Il résulte en effet du dossier, d'une part, que le requérant a adopté une attitude dilatoire en prétendant méconnaître un courrier du 31 août 1993 émanant du rapporteur de ladite commission, et en prétextant son défaut d'acheminement à sa véritable adresse, et, d'autre part, que le requérant s'est adressé par écrit à ce même rapporteur en des termes fort discourtois pour l'institution qu'il représentait, le menaçant même de manière non voilée, de poursuites devant la juridiction nationale.

Il est manifeste qu'une telle attitude et de tels propos sont incompatibles avec la dignité du mandataire agréé, même si tenus à l'occasion de poursuites sur une plainte dont l'objet était étranger à la compétence "ratione materiae" de l'instance disciplinaire.

La sanction prononcée par la première instance est toutefois inappropriée à la nature et la portée de cette faute, et la Chambre réformant à cet égard la décision entreprise, inflige au requérant la sanction du blâme prévu à l'article 4(1)b du Règlement de discipline.

7. Il n'y a lieu pour la Chambre de donner acte de quelque autre procédure prétendument engagée devant un tribunal national.
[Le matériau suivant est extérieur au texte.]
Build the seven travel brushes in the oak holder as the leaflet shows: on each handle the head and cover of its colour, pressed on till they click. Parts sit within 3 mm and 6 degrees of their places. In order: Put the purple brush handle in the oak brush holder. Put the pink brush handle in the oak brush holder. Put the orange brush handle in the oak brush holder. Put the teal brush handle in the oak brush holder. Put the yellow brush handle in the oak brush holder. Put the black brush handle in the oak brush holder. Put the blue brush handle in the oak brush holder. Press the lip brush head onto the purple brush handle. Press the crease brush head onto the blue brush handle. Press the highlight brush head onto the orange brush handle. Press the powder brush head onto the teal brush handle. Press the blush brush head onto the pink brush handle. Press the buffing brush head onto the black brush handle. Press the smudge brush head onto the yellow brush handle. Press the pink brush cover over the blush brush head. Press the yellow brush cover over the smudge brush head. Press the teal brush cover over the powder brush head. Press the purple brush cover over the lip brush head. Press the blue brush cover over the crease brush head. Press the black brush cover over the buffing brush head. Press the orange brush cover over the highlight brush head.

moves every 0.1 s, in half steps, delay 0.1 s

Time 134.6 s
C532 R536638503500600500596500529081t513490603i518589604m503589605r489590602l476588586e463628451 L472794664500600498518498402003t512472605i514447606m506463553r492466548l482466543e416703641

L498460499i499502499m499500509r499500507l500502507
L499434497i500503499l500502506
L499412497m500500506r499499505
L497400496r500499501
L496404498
Enfin tous autres moyens du requérant devenant superfétatoires, il n'y a lieu d'y répondre dans la présente décision.

DISPOSITIF

Par ces motifs, il est statué comme suit :

1. La décision attaquée est annulée.

2. La requête en saisine de la Grande Chambre de recours est rejetée.

3. Le requérant est renvoyé des fins du premier grief des poursuites disciplinaires.

4. Le requérant est sanctionné d'un blâme du chef du second grief des poursuites disciplinaires.